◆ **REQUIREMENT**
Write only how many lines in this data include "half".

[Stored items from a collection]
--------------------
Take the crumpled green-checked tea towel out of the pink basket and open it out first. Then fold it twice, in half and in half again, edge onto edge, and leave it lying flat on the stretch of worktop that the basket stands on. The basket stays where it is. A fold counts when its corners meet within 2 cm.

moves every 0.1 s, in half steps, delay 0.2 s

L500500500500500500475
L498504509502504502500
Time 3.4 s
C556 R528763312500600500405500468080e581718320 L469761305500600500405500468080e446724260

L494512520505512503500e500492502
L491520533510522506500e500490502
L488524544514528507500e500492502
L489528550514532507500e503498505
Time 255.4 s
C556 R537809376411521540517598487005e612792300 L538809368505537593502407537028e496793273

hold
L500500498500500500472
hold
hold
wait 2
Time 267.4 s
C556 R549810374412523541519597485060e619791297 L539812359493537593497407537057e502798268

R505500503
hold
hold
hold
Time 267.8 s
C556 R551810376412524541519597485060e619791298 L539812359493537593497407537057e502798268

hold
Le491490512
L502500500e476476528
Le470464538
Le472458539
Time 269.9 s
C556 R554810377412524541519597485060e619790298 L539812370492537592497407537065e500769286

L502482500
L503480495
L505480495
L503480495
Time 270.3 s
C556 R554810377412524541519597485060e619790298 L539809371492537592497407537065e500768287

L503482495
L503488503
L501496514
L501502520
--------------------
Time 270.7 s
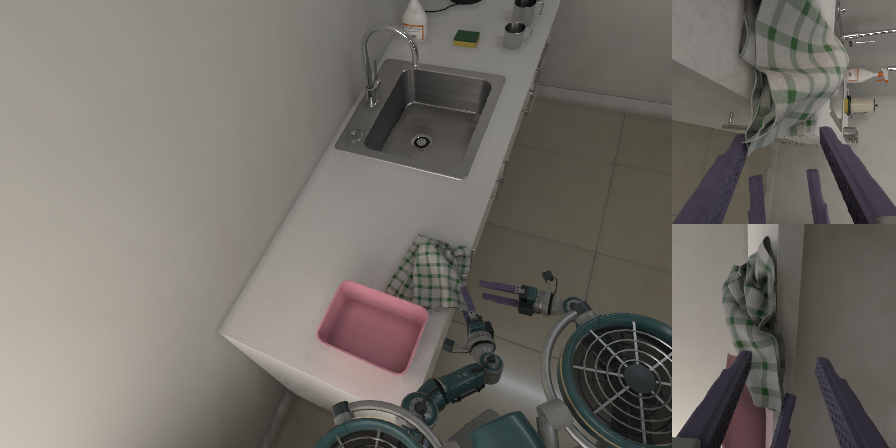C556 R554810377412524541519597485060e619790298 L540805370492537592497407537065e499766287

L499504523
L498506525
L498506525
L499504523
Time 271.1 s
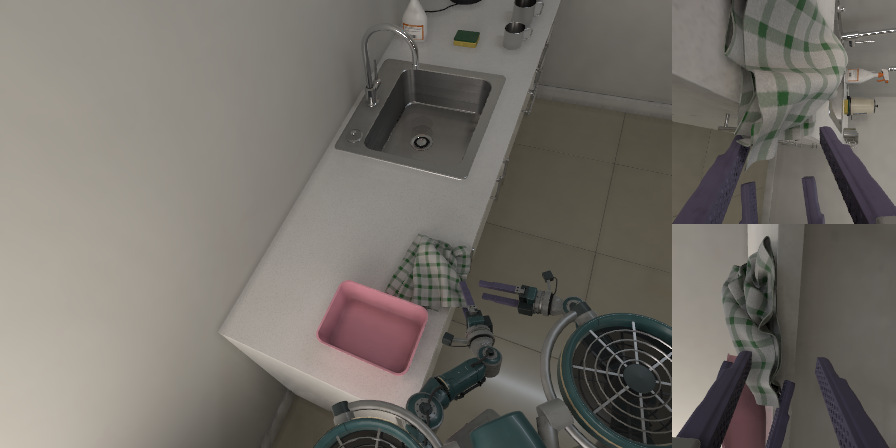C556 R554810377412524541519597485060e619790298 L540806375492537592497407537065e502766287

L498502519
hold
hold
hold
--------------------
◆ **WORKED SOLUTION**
2